Rhubarb makes me weak in the knees,” Odessa Piper wrote me in a recent email. I hear that. Rhubarb is the vegetable that thinks it’s a fruit, which makes it the vegetable of choice for desserts. It’s light, sharp, and sour, like raspberries at the height of summer. That sourness is a natural partner for sweet fruit; it also goes well with richness, especially dairy products.

At this time of year I buy a couple of pounds a week. If I’m lucky, my wife will get to the rhubarb before me. She’ll toss slices with sugar, lay them in a pan, and bake them under a crumble topping made of butter, oats, flour, and brown sugar. The two of us can go through a nine-by-fourteen pan of crisp in two days, especially if there’s crème fraîche to go on the side.

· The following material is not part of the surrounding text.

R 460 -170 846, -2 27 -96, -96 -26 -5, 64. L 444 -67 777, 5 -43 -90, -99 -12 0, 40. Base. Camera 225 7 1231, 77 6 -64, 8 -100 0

But mostly I just wash the stalks, cut them into pieces that fit in a pot, then stew them with the tiniest amount of water and a healthy dose of sugar, taking the pot off the heat when about half the pieces are still recognizable. It goes over yogurt in the morning and vanilla ice cream at night.

The combination of sour rhubarb and sweetness sets off savory richness perfectly, and I’ve used a rhubarb sauce (sometimes with strawberries or cherries, sometimes without) as a complement to roast pork or duck (a.k.a. “the pig with wings”). It’s like a side of applesauce but more flavorful. All this and a beautiful red color too—it’s one reason late spring is so beautiful.